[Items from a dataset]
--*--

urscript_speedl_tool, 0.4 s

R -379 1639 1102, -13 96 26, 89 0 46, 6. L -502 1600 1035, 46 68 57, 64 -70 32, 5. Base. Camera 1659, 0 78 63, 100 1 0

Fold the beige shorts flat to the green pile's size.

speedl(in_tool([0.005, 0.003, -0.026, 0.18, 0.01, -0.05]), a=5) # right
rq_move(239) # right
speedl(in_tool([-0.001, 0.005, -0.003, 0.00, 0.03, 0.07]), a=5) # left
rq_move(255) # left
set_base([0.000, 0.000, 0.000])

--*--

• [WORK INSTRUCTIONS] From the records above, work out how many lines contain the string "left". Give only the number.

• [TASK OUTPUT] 2